Roetgen: Pferd stirbt nach Fütterung durch Kinder

Roetgen: Pferd stirbt nach Fütterung durch Kinder

Auf einer Pferdekoppel in Roetgen ist vor gut einer Woche ein Islandpferd qualvoll an den Folgen unbefugter Fütterung durch Anwohner gestorben. Die Islandpferdefreunde „Kaiser Karl“ e.V. haben dies nun zum Anlass genommen, noch einmal auf das Verbot des Betretens von Pferdekoppeln und des Fütterns der Tiere hinzuweisen.

„An besagtem Septembersamstag gelangten — für Pferde unverdauliche — Gemüsereste und frische Grasabschnitte durch Kinder im Grundschulalter auf die Wiese einer Roetgener Pferdeherde. Eines der Pferde starb daraufhin nachts an einer schweren Kolik“, schildert Magdalena Keus, Jugendwartin des Vereins, den tragischen Vorfall.
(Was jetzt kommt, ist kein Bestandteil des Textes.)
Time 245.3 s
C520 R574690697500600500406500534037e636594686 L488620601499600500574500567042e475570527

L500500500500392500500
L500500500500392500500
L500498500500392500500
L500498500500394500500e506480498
Bei der Kolik handelt es sich um eine Erkrankung, die durch das Nichtverdauen des Magen-Darm-Inhalts durch falsche Fütterung entstehen kann. Die Krankheit geht für die Tiere mit schweren Schmerzen einher und kann zu deren Tod führen. „Die Eltern der Kinder übernahmen in diesem Fall noch keine Verantwortung und wiesen bislang jeglichen Haftungsanspruch durch die Eigentümer zurück“, berichtet der Vorstand der Islandpferdefreunde. Roetgener Pferdehalter seien deshalb seither erneut um die Gesundheit und die Sicherheit ihrer Tiere besorgt.

Durch das ordnungsgemäße Verschließen und Absichern der Weiden würden die Möglichkeiten des Tierschutzes seitens der Halter ausgeschöpft. „Die Wiesen sind Privatbesitz und als solche für Unbefugte unzugänglich gemacht. Dennoch werden immer wieder Passanten beim Füttern und Betreten der Weiden beobachtet. Dabei sind nicht nur das Unwissen über die artgerechte Fütterung, sondern auch der fehlende Respekt vor fremdem Eigentum und den Tieren sowie die Verletzung der Aufsichtspflicht von Eltern Grund des Ärgers und der Besorgnis der Tierhalter“, so der Vorstand.

Er hat diesen Vorfall zu Wochenbeginn zum Anlass genommen, in einer Presseerklärung ausdrücklich darauf hinzuweisen, dass das Betreten der Weiden und das Füttern von Pferden durch Unbefugte untersagt sind. „Wir freuen uns über das Interesse und die Begeisterung der Roetgener Kinder an unseren Ponys. Dennoch müssen Eltern ihre Kinder aufklären und diesen Vorbilder im Umgang mit der Natur und den Tieren sein“, so Jugendwartin Magdalena Keus.

Ausdrücklich weist sie darauf hin, dass regelmäßige Veranstaltungen des Vereins es Eltern und Kindern ermöglichen, in einem geschützten Rahmen mit Islandpferden in Kontakt zu kommen und mehr über diese schönen Tiere zu erfahren.